What surprised me in the build
The identity problem is harder than the analysis problem. Matching 4,000+ Polygon tickers to FFIEC RSSD IDs is where most of the engineering effort went. Getting that mapping clean — holding companies with multiple banking subsidiaries, tickers that changed after mergers, banks that converted from mutual to stock form with a new CIK but an old RSSD — is the unsexy foundation that makes the rest of the system valid. Garbage in the universe means garbage in the screen. The manual overrides file exists because the automated matching always has edge cases, and pretending otherwise produces silent errors.
Automation earns the right to judgment. The screen compresses 240+ candidates into a rank order that focuses attention. Without it, the research process is random walks through company filings. With it, manual diligence concentrates on the 15–20 names where the quantitative case is strong enough that the qualitative question matters. The system doesn’t replace judgment — it tells me where to apply judgment, and what questions to bring.
The century-old playbook is why the AI can implement it. Graham and Dodd wrote Security Analysis in 1934. Buffett’s letters have been public since the 1970s. Greenblatt published The Little Book That Beats the Market in 2005. AQR has been publishing quality-value research for twenty years. There is no shortage of primary source material on how value investors think about cheapness, quality, and capital allocation. That literature gives the AI enough context to build a scoring model that reflects the thesis — not just a generic valuation spreadsheet. The depth of the intellectual tradition is the reason the machine can hold it.
The honest summary
The AI is the contractor that built the building. The building runs without the contractor. The investment thesis is what the building was designed to serve.

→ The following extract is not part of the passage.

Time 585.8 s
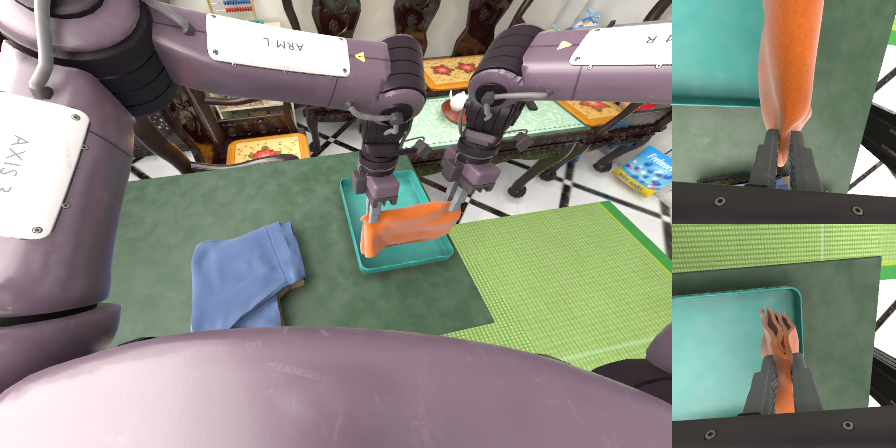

That framing — AI builds the deterministic infrastructure, the deterministic infrastructure operationalizes the thesis, the thesis comes from a hundred years of careful thinking about capital allocation — is how I expect most serious investment tooling to work for the next decade.
What it isn’t: AI scoring your stocks. What it is: AI compressing the time and precision required to build a machine that applies a rigorous framework systematically, so the human’s time concentrates on the judgment work the machine can’t do.
The value theory is a hundred years old. The databases are public. The engineering is, in retrospect, not the hard part. The hard part is having the patience to complete the checklist before writing the thesis — and the discipline to build a machine that enforces that patience, not one that shortcuts it.